As both an investor and an investment advisor, I am likely more tuned into the movements of the market and the results for investors. I read dozens of investment-related articles every week. I review the results of dozens of asset classes regularly. I read new and old books on money and investing every year. As a result of these inputs, I know of an almost infinite number of choices when it comes to investing my money and my clients’ money.
So where do I look for returns? The answer to this question is in the answer to an even better question:
Where do returns come from?
I look for returns where returns have been found. And because risk is absolutely required in order to gain a return that beats inflation, I only take risk where risk is known to have been rewarded.
Many will look to a new mutual-fund manager whose promises are based on demographic phenomena like the necessary rise in health care needs of boomers. Or they’ll seek out the “wisdom” of a group of investors touting the ability to know the connections within a complex global market.

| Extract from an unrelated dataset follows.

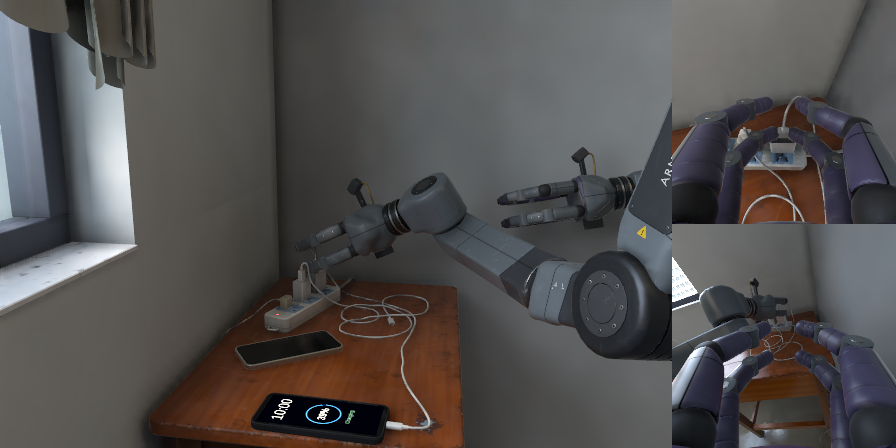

Some will look to Gold, a commodity which has no ability to grow in intrinsic value and from which no real return can be expected.
Still others are so deep into the political news and steeped in that rhetoric, that they run to the latest fear monger with a website that is sure to SAVE the investor from certain doom that is looming – in the next 12 months!
The high-level category that surrounds all of these strategies is the category that believes in inefficient markets. Those who aspire to beat the market, predict the market, and time the market in commodities or securities are among those who believe that markets are not efficient. They believe they can beat the market.
But they can’t, not for long, anyway. For today, let’s simply start and end with the fact that no one has ever done it long enough for any investor to build a retirement portfolio and retire with it. Some have beaten the market for periods of a few years. But those who have done so have not repeated their performance.
There are only three factors that have been known to produce premium results for investors in the long run. Three areas where disciplined (steady, long term, non emotion driven) risk, taken prudently (diversified and rebalanced) WILL produce return that beats safe or guaranteed investments.
1. The market.
2. Small companies. The smaller the better.
3. Value companies
The model was discovered and built by Eugene Fama and is called the Three Factor Model. It works here in the US and abroad. We teach about this in our monthly workshops if you’re interested in hearing more. Or simply tune in here regularly.
For now, where should we look for something good?
Where we know good has been found.
Stop chasing the empty promises of those who want to be seen as gurus. It’s never been proven that the market can be beaten. Wise investors, small and large, accept this and accept the market’s tremendous return.